Phishing Attacks Skyrocket in Second Half of 2022
A new report by Vade shows total phishing emails increased by 61% during the second half of 2022 over the first half of the year.
In the fourth quarter, Vade detected 278.3 million unique phishing emails, surpassing the previous quarter’s total by 74.4 million. Month-to-month, phishing volumes were relatively stable through the first half of the fourth quarter.
October saw the second-highest volumes (62.3 million), followed by November (47 million). In December, phishing emails jumped significantly, totaling more than 169 million, a 260% month-over-month increase.

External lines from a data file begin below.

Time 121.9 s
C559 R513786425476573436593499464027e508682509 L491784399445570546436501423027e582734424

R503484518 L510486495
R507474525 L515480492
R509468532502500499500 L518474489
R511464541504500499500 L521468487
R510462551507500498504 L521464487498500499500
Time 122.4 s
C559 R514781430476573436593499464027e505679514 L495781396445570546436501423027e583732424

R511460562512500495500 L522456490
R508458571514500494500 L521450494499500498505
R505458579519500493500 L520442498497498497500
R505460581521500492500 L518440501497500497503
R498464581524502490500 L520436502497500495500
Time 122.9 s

Todd Stansfield is Vade’s content marketing manager.
“December’s leap followed a similar pattern observed in Q4 2021, when November accounted for a dramatic increase in phishing emails compared to other months in the quarter,” he said.
Malware volumes finished the year strong, increasing 12% quarter over quarter in the fourth quarter to account for 58.9 million emails, a 55% increase compared to the same period in 2021, according to Vade. Throughout the quarter, malware volumes saw a modest decline month-to-month. October accounted for the highest share of emails with more than 21 million, followed by November (20.8 million) and December (17 million). While malware volumes declined slightly in the second half of 2021 compared to the first half (11%), the annual total equaled more than 236.4 million emails, a 48% increase over 2021.

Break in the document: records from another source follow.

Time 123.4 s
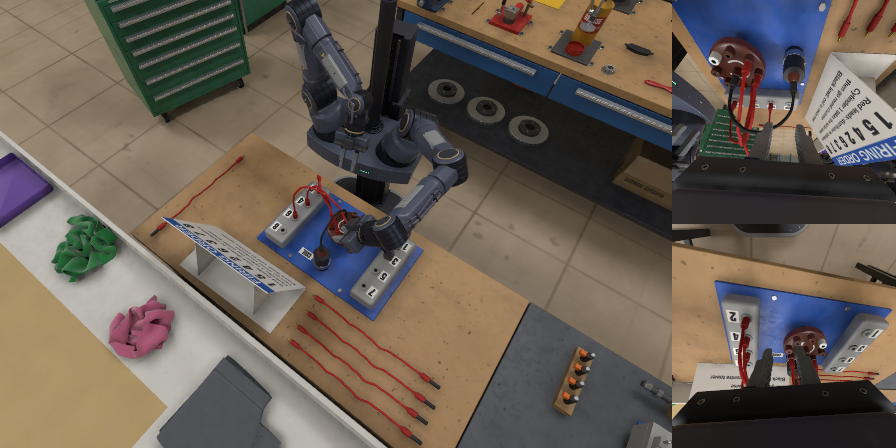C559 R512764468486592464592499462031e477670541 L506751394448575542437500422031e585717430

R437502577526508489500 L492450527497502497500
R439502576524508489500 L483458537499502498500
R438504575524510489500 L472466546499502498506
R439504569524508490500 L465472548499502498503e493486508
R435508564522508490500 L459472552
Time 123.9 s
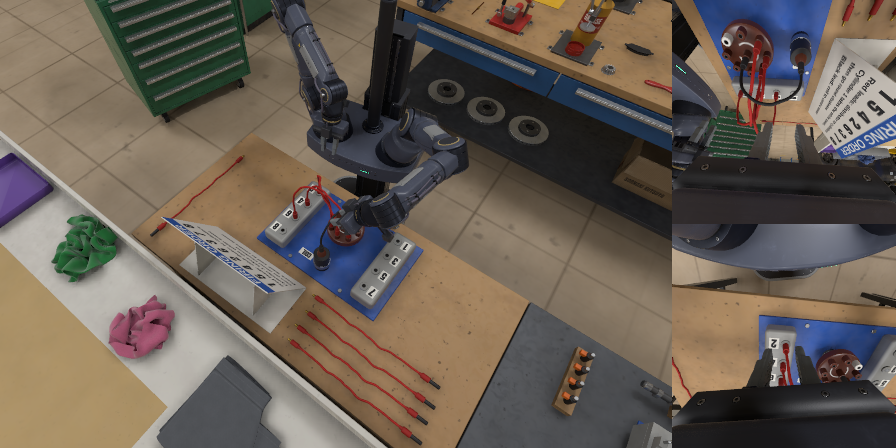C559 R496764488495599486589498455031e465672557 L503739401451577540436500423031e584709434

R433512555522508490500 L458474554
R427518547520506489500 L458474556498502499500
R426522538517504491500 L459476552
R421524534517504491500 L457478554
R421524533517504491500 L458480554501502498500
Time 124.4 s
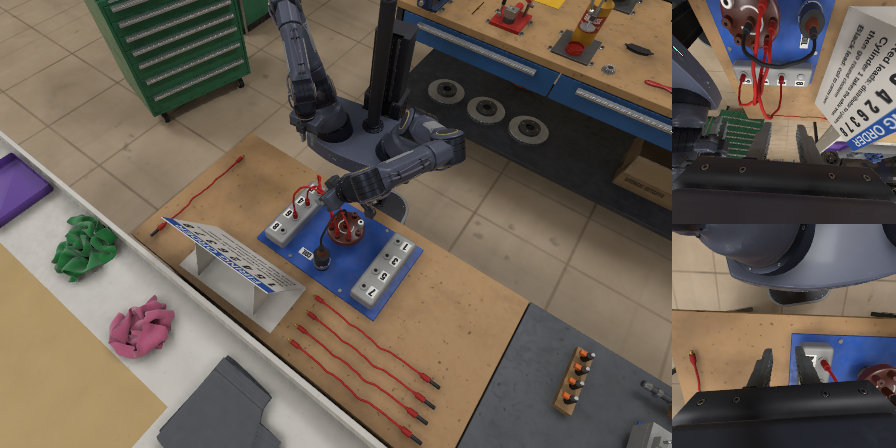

“Phishing-as-a-service (PaaS) platforms continue to empower hackers to launch sophisticated attacks without the technical skills,” Stansfield said. “By purchasing a phishing kit, novice hackers can deploy highly convincing and effective schemes against their targets. While phishing kits continue to become more sophisticated, Vade analysts identified a recent enhancement that enables phishing kits to automatically localize phishing pages based on a victim’s native language. The feature identifies the language settings of the targeted user’s browser, and uses it to update and display the phishing page accordingly. While improving the contextual accuracy of each phishing attack, the new feature also enables hackers to target users across multiple languages using a single kit, thus increasing the reach of their campaigns.”
Email is the No. 1 channel for distributing phishing and malware attacks, giving hackers a convenient, scalable and efficient vehicle for exploiting users and compromising accounts, according to Vade.